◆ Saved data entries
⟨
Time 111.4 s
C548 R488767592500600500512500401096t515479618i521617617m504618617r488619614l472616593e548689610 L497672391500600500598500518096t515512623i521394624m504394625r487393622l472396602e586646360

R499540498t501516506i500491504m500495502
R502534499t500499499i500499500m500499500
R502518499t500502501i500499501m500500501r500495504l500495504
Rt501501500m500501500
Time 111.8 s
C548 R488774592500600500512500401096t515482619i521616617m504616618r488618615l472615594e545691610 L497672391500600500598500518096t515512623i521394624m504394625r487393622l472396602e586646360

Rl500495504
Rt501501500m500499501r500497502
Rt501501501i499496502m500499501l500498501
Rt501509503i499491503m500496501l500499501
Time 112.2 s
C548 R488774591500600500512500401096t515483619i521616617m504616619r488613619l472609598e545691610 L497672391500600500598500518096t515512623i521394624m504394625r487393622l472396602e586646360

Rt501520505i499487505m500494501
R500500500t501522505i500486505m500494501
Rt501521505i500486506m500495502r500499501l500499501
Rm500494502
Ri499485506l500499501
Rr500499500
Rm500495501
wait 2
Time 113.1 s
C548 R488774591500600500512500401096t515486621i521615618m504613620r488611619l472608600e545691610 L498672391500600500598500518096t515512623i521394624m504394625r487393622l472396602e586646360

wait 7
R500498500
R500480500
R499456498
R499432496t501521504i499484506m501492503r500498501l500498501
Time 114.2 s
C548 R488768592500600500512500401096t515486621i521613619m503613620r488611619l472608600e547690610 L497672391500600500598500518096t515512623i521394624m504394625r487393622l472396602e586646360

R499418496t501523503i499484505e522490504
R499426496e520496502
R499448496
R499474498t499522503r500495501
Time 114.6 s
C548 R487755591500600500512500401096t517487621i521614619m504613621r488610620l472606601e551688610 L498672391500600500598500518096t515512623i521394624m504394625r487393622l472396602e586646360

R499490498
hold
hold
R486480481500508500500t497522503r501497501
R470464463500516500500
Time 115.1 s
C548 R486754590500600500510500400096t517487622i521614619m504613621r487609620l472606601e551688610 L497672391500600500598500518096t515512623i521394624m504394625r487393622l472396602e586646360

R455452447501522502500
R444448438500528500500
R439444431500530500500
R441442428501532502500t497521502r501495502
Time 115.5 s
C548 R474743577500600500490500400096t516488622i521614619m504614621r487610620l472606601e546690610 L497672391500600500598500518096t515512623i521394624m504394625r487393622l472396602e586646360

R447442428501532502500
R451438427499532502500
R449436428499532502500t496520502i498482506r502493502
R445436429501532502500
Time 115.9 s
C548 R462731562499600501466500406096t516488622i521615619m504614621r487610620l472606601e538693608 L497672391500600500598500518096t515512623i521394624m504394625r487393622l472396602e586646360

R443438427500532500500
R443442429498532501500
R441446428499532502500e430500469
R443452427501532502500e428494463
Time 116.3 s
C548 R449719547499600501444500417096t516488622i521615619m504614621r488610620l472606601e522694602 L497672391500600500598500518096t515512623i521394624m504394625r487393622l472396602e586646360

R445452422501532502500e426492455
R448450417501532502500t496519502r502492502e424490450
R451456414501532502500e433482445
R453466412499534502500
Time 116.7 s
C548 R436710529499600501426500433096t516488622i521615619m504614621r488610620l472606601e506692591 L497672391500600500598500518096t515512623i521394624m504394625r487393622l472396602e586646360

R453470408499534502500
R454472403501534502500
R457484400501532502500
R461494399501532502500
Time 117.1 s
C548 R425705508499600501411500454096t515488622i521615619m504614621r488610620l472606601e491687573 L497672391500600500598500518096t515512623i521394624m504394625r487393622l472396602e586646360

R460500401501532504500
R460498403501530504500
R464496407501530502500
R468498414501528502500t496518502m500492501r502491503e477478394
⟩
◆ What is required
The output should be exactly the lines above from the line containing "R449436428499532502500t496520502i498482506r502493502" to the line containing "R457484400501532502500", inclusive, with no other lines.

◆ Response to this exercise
R449436428499532502500t496520502i498482506r502493502
R445436429501532502500
Time 115.9 s
C548 R462731562499600501466500406096t516488622i521615619m504614621r487610620l472606601e538693608 L497672391500600500598500518096t515512623i521394624m504394625r487393622l472396602e586646360

R443438427500532500500
R443442429498532501500
R441446428499532502500e430500469
R443452427501532502500e428494463
Time 116.3 s
C548 R449719547499600501444500417096t516488622i521615619m504614621r488610620l472606601e522694602 L497672391500600500598500518096t515512623i521394624m504394625r487393622l472396602e586646360

R445452422501532502500e426492455
R448450417501532502500t496519502r502492502e424490450
R451456414501532502500e433482445
R453466412499534502500
Time 116.7 s
C548 R436710529499600501426500433096t516488622i521615619m504614621r488610620l472606601e506692591 L497672391500600500598500518096t515512623i521394624m504394625r487393622l472396602e586646360

R453470408499534502500
R454472403501534502500
R457484400501532502500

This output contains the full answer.